Ох, нелегкое дело -- ходить на канате! Жесткий он, смоленый, лежит на
плече как шест, не гнется. Чуть замешкаешься, чуть ускоришь шаг, или,
того хуже -- в сторону подашься, -- петля дергается, грозит затянуть
шею. Если кто упадет -- может и убиться.
Неуклюжей человеческой гроздью мы развернулись поперек палубы, Марк
первым ступил на сходни. Шел он почти что на цыпочках, чтобы хоть как-то
ослабить натянувшуюся петлю. Сестра-Покровительница, Искупитель -- не
дайте ему упасть! И сам пропадет, и мне конец...
Не зря нас на канате водят, ох не зря! Могли бы в колодки забить,
куда надежнее, так нет! Только веревка -- напоминанием о позорной казни.
Чтобы почувствовали себя униженными, будто уже готовыми в петле
болтаться. Чтобы поняли -- каторга не сахар. Если мне помять не
изменяет, нас еще мимо площади Кнута проведут, покажут, как упрямцев
наказывают. Давненько я не был на Печальных Островах, лет пятнадцать
прошло. Попал сюда чуть старше Марка, хорошо хоть по мелочи, и на
неполный год.
-- Шевелись! -- покрикивал стражник, что рядом со мной шел. На лицо
добродушный, пузатый, ему бы по базарам ходить, с торговок оброк
взимать. Ан нет, приставили к каторжникам, вот и пыжится, силу
почувствовал. Я голову опустил, шел старательно, в землю глядя. Стражник
поглядывал на меня, потом дальше вдоль ряда двинулся.
-- Зачем стал впереди? -- шепнул я Марку. Мальчишка, не оборачиваясь,
хоть на это ума хватило, ответил:
-- Я сам. Разрежу канат, и убежим.
-- Побрякушки себе отрежь! Ты смоляные тросы резал когда?
Марк покачал головой.
-- Его мечом с размаха не перерубишь! Лезвие завязнет!
Мальчишка сбился с шага. Провел ладонью по канату, обернулся. В
глазах теперь была растерянность, понял, значит. Потом коснулся
накинутой на шею петли. Стянуть-то ее нелегко, никто и не пытается,
удушишься, а вот ножом порезать -- запросто.
-- Только не вздумай поводок сечь, -- напомнил я то, что объяснял ему
вечером. -- Один далеко не уйдешь, надо чтобы все... сразу...
Конечно, иному дай нож поострее, да времени минут пять -- сможет
канат рассечь. Если сила немеряная, если Искупитель улыбнется, если
стражники глаза отведут.
Только не бывает такого, чтобы все сразу случилось -- и нож острый, и
умение великое, и сила дурная, и стражники подкупленные.
-- Я открою... замок открою...
Мимо нас прошел другой стражник. Глянул подозрительно, но спросил
спокойно:
-- Что разболтались, тля рудничная?
-- Страшно пацану, успокаиваю, -- сказал я.
На миг в глазах стражника появилось сочувствие.
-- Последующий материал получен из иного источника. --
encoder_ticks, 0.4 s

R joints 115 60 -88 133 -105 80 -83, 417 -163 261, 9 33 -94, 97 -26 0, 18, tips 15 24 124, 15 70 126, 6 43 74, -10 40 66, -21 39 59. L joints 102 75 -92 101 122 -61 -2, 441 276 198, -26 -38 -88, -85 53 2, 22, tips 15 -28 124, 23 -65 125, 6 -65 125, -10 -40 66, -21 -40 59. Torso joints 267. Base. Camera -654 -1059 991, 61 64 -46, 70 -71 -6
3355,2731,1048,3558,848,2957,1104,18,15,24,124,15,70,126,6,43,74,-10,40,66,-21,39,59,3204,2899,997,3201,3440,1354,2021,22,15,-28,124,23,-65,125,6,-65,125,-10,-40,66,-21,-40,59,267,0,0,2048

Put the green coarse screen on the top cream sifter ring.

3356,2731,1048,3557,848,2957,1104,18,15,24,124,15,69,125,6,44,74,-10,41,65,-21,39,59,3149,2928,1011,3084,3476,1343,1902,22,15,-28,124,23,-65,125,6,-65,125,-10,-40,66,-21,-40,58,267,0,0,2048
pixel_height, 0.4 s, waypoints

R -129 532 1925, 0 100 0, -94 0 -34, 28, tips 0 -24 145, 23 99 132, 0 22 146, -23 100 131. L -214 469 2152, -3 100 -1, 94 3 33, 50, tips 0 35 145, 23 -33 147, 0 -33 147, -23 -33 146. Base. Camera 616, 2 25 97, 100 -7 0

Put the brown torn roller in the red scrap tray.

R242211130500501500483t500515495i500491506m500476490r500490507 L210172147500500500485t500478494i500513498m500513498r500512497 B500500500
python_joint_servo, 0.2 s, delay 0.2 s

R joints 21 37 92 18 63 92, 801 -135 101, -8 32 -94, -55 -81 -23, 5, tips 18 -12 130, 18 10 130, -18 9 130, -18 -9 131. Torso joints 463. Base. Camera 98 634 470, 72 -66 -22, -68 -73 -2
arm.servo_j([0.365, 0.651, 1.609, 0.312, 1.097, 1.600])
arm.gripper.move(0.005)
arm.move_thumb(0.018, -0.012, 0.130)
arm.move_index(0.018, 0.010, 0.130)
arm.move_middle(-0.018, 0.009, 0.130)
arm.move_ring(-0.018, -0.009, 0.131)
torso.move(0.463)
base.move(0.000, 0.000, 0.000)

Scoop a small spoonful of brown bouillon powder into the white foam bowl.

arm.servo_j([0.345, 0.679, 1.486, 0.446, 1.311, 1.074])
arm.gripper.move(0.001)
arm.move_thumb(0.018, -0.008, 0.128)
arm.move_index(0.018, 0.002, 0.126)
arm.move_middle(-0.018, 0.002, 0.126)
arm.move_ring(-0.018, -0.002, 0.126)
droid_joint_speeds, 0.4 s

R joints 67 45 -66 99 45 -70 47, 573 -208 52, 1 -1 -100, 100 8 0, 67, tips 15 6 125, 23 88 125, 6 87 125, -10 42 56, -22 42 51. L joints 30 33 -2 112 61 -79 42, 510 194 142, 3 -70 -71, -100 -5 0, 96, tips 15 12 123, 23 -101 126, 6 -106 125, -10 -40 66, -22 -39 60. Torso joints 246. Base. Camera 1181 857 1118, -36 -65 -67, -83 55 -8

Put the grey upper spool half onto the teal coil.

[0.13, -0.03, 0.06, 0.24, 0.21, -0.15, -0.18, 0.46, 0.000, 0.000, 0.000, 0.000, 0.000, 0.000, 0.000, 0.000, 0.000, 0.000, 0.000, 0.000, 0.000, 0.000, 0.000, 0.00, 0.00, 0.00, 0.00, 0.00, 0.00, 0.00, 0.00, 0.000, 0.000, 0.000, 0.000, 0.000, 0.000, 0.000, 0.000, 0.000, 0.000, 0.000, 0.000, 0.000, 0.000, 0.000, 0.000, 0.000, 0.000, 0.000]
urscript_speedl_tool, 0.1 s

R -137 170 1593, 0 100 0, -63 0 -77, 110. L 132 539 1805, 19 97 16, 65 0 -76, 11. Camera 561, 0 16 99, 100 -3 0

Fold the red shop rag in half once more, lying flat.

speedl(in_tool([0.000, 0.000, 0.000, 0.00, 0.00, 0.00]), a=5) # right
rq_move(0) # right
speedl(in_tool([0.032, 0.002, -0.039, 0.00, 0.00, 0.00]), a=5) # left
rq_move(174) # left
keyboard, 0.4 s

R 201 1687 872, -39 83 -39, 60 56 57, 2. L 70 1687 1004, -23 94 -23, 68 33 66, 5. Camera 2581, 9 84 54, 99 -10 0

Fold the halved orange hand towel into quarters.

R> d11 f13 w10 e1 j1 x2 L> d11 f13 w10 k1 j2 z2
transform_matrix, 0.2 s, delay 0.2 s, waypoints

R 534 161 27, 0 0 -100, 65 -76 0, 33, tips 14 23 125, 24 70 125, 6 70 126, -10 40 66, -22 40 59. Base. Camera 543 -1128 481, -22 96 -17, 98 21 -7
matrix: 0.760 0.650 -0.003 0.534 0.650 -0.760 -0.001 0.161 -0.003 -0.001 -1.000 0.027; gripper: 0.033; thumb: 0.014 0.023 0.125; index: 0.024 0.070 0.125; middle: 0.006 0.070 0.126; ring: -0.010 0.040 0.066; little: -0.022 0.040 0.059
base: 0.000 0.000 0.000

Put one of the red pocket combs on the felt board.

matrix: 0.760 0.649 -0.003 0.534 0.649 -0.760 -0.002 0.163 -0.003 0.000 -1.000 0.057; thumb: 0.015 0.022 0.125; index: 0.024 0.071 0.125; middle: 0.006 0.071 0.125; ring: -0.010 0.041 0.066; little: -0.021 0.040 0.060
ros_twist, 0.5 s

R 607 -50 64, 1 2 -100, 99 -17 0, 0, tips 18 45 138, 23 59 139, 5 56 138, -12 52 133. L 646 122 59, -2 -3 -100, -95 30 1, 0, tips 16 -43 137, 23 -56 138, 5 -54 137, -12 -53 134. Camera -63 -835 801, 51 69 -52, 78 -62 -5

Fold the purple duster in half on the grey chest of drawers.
Не мне, конечно, а
мальчику.
-- А нечего разбойничать... -- самого себя одергивая, изрек он. --
Закон -- он для всех писан. Хватит болтать!
Но следить не стал, пошел вперед, где по улице толпа скопилась.
Арбалетом помахал -- расходитесь, мол... Толпа, конечно, только на метр
и сдвинулась. Не боялась его толпа, стражнику тут еще жить, вечерами по
улицам ходить. Своего развлечения островитяне не упустят.
-- Душегубцы! -- тоненько взвизгнула в толпе девчонка. Знаю я таких,
истеричек с горящими глазами, сама, небось, каждый год в чреве плод
травит, потому и других обвинить всегда готова. -- Убийцы! Насильники!
Чтоб ваши руки-ноги отсохли! Чтоб у вас...
Это ничего. Эта толпа мирная была. Даже девица -- покричала,
покричала, да и пошла по своим делам, корзинкой плетеной покачивая.